Вернулась хозяйка с водой. Я присмотрелся к ней повнимательней. На вид ей было под пятьдесят. Широка костью, рослая, худая. Линялый, застиранный платок, на котором едва угадывались цветочки, нависал до самых бровей. Казалось, будто она что-то потеряла и все время силилась вспомнить: где и когда.
Женщина взяла топор и пошла на улицу. Я догнал ее в сенцах:
— Секундочку, мамаша! Дайте я разомнусь…
— Ну что тебе надо? Пришел спать, так спи…
— Давайте, давайте, мамаша! Солдат должен помогать гражданскому населению.
— Вот ведь надоедный какой…
Она все-таки отдала мне топор и возвратилась в избу.
За мазаным сараем, стены которого продырявили пули и осколки, я обнаружил несколько сухих яблонек да обломанную снарядом вишню. Никакой живности нигде не было. О ней напоминали только мокрые перья да куриная голова с пустыми глазницами, валявшаяся в крапиве.
Тупая, но все еще не остывшая злость снова начала накатывать на меня. Я схватил топор и принялся торопливо рубить дрова. Рубил, рубил, секира сорвалась с топорища да чуть не в лоб мне.
— Вот так хозяйство!
Позади меня кто-то захихикал. Я обернулся. За низким плетнем стоял голенастый, как петух, парнишка в живописно залатанной рубахе.
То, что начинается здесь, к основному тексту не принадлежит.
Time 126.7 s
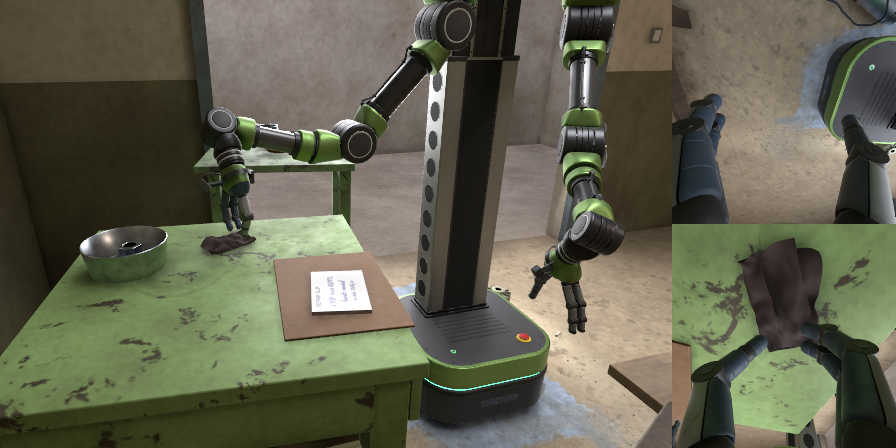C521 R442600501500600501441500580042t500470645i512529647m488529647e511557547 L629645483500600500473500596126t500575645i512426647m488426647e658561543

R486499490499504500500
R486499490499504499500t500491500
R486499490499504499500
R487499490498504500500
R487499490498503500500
Ноги у него были до того вымазаны грязью, что казались обутыми в ичиги.
— Ты чего тут подглядываешь? — спросил я. — Вот попало бы топором в котелок-то, и загремел бы к Богу в рай.
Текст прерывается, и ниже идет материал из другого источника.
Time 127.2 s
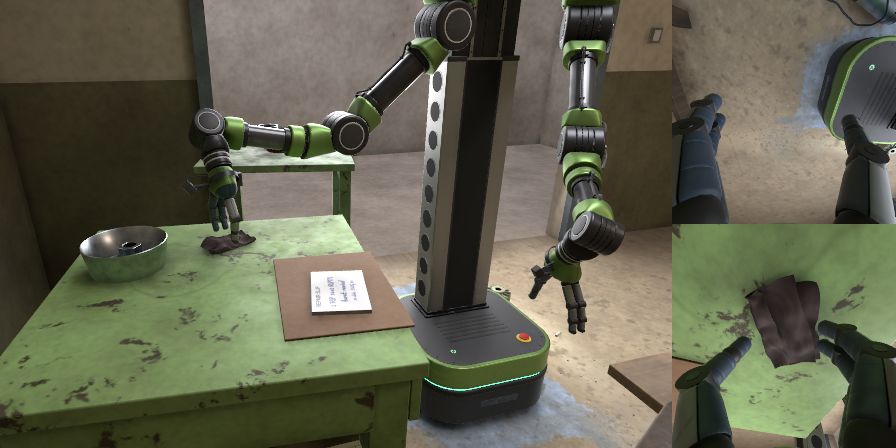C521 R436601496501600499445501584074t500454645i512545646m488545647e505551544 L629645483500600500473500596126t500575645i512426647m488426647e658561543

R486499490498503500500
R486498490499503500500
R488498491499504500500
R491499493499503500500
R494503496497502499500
Мальчишка шмыгнул носом, почесал ногу об ногу:
— Не больно пужай, не из пужливых!
— Смотри, какой отчаянный!
В ответ на это мальчишка выпалил:
— Ты зачем тута на ночь встал? Тута фашистиха живет!
— Постой, постой, — опешил я. — Как — фашистиха?
— Так, фашистиха! Не знаешь, так не лезь, куда не полагается.
Выражение на моем лице, видно, было такое, что мальчишка посчитал нужным пояснить:
— Ейный сын с фронта смылся и в полицаи наладил. Его наши стукнули во-он тама, — махнул мальчишка в поле.